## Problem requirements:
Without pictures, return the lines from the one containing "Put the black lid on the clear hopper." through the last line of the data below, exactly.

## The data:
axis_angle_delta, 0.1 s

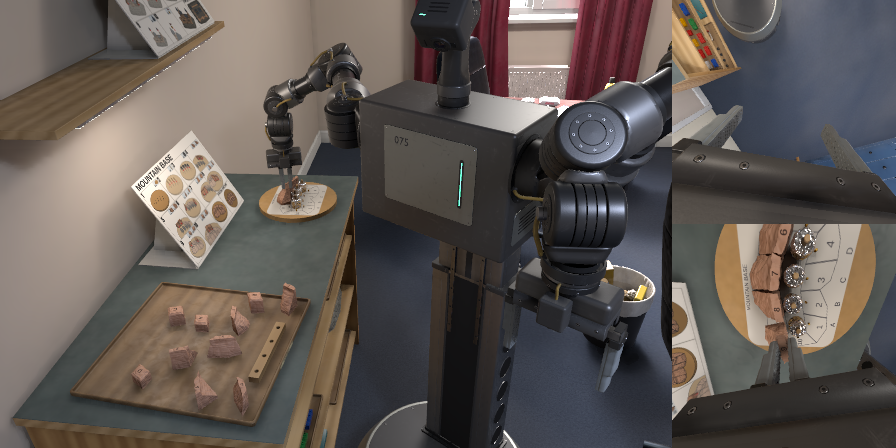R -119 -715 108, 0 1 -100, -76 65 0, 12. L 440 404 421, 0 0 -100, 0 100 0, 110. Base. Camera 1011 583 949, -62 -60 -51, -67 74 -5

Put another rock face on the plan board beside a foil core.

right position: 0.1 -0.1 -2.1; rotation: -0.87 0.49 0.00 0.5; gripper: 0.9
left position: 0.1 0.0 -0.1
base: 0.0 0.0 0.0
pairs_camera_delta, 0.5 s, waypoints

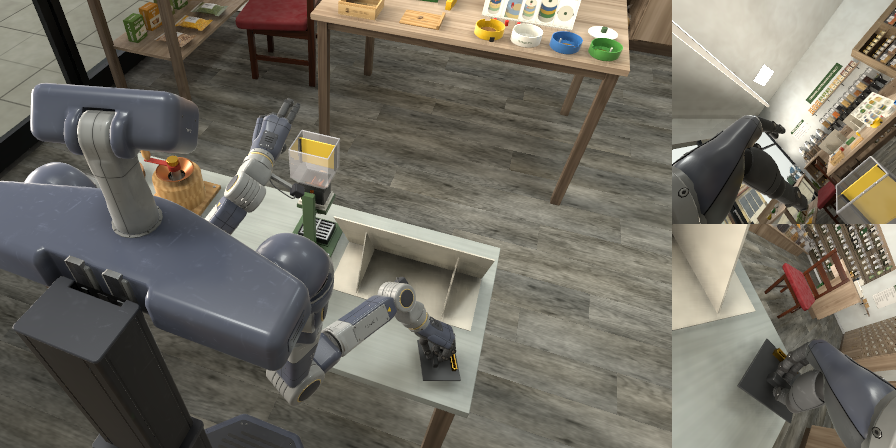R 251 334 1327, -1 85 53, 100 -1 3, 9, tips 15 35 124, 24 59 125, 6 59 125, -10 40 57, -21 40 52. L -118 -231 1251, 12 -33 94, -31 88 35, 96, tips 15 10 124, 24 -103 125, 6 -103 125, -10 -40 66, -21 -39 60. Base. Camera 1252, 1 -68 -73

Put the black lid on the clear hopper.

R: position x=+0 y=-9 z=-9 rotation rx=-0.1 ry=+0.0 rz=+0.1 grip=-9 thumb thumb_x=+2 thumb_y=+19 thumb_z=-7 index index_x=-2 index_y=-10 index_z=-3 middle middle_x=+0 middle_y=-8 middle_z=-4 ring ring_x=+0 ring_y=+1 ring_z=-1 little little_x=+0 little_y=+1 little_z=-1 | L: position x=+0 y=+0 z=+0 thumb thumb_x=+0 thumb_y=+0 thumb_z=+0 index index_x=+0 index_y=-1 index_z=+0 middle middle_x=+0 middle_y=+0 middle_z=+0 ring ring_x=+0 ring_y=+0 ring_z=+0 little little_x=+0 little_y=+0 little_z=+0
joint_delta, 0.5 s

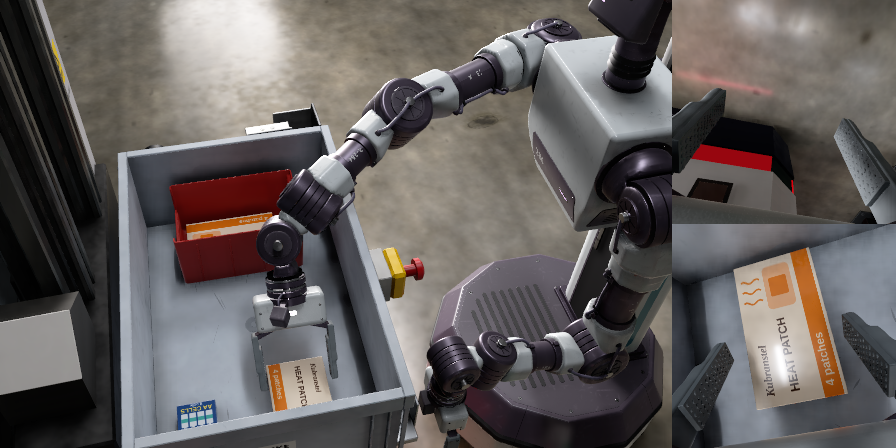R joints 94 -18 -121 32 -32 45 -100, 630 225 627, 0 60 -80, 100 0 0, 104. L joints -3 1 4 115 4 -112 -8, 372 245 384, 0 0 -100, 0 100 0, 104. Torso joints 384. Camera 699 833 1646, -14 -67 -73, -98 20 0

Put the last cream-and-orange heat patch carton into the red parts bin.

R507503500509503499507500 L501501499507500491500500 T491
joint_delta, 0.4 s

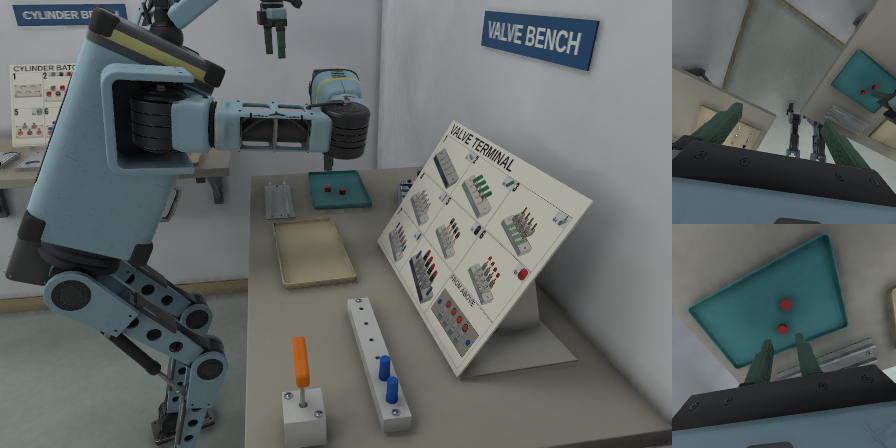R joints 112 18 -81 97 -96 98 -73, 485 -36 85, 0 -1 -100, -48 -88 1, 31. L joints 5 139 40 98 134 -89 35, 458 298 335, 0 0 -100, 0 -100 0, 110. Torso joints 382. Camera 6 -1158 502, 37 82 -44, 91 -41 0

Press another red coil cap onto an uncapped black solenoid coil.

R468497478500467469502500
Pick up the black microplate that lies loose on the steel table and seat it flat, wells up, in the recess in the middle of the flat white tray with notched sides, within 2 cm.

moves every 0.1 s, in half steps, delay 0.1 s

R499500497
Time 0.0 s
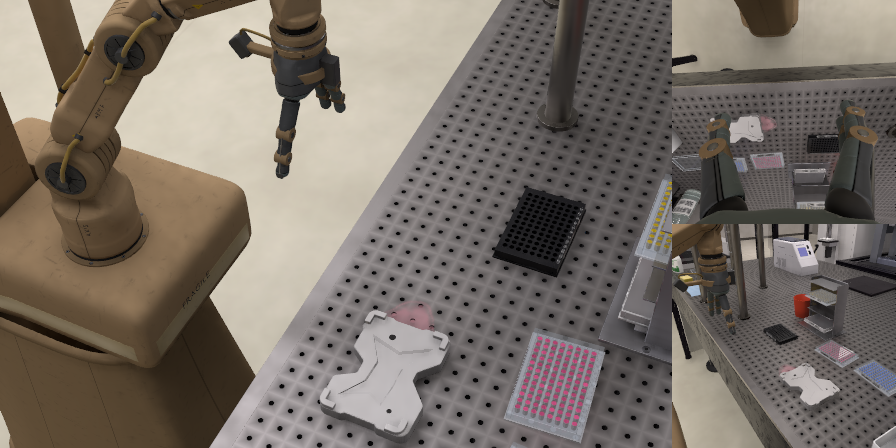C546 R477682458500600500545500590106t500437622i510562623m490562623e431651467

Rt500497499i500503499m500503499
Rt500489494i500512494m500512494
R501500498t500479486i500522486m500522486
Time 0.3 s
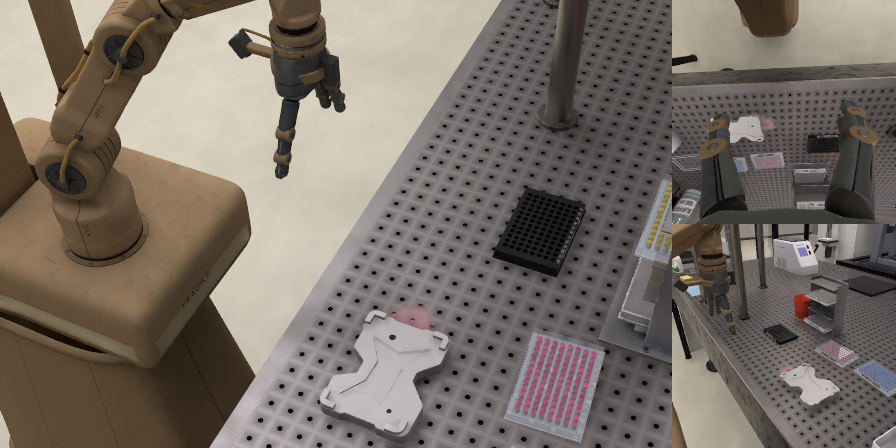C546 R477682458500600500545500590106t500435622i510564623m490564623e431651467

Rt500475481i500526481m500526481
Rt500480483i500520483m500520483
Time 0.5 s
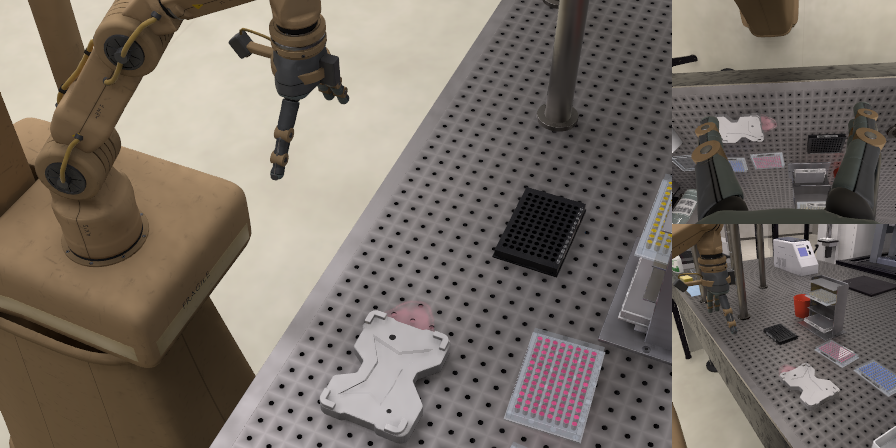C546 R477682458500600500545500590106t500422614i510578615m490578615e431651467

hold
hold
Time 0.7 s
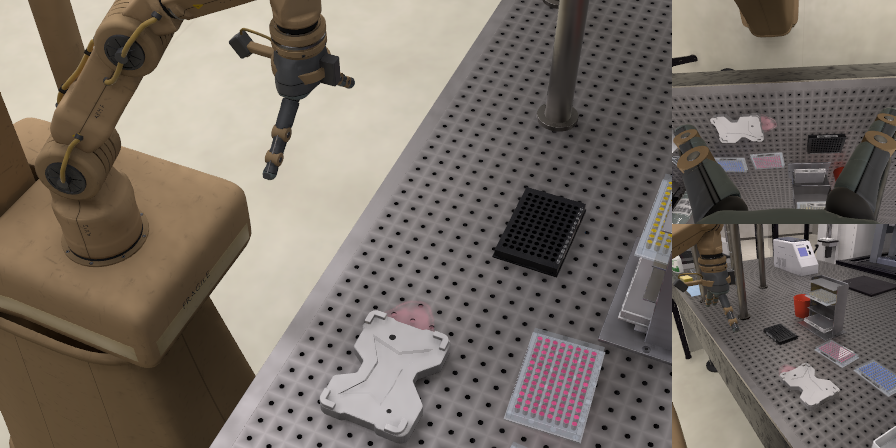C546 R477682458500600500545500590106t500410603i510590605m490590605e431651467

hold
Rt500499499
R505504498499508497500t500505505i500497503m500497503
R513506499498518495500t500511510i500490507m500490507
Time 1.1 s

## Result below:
Put the black lid on the clear hopper.

R: position x=+0 y=-9 z=-9 rotation rx=-0.1 ry=+0.0 rz=+0.1 grip=-9 thumb thumb_x=+2 thumb_y=+19 thumb_z=-7 index index_x=-2 index_y=-10 index_z=-3 middle middle_x=+0 middle_y=-8 middle_z=-4 ring ring_x=+0 ring_y=+1 ring_z=-1 little little_x=+0 little_y=+1 little_z=-1 | L: position x=+0 y=+0 z=+0 thumb thumb_x=+0 thumb_y=+0 thumb_z=+0 index index_x=+0 index_y=-1 index_z=+0 middle middle_x=+0 middle_y=+0 middle_z=+0 ring ring_x=+0 ring_y=+0 ring_z=+0 little little_x=+0 little_y=+0 little_z=+0
joint_delta, 0.5 s

R joints 94 -18 -121 32 -32 45 -100, 630 225 627, 0 60 -80, 100 0 0, 104. L joints -3 1 4 115 4 -112 -8, 372 245 384, 0 0 -100, 0 100 0, 104. Torso joints 384. Camera 699 833 1646, -14 -67 -73, -98 20 0

Put the last cream-and-orange heat patch carton into the red parts bin.

R507503500509503499507500 L501501499507500491500500 T491
joint_delta, 0.4 s

R joints 112 18 -81 97 -96 98 -73, 485 -36 85, 0 -1 -100, -48 -88 1, 31. L joints 5 139 40 98 134 -89 35, 458 298 335, 0 0 -100, 0 -100 0, 110. Torso joints 382. Camera 6 -1158 502, 37 82 -44, 91 -41 0

Press another red coil cap onto an uncapped black solenoid coil.

R468497478500467469502500
Pick up the black microplate that lies loose on the steel table and seat it flat, wells up, in the recess in the middle of the flat white tray with notched sides, within 2 cm.

moves every 0.1 s, in half steps, delay 0.1 s

R499500497
Time 0.0 s
C546 R477682458500600500545500590106t500437622i510562623m490562623e431651467

Rt500497499i500503499m500503499
Rt500489494i500512494m500512494
R501500498t500479486i500522486m500522486
Time 0.3 s
C546 R477682458500600500545500590106t500435622i510564623m490564623e431651467

Rt500475481i500526481m500526481
Rt500480483i500520483m500520483
Time 0.5 s
C546 R477682458500600500545500590106t500422614i510578615m490578615e431651467

hold
hold
Time 0.7 s
C546 R477682458500600500545500590106t500410603i510590605m490590605e431651467

hold
Rt500499499
R505504498499508497500t500505505i500497503m500497503
R513506499498518495500t500511510i500490507m500490507
Time 1.1 s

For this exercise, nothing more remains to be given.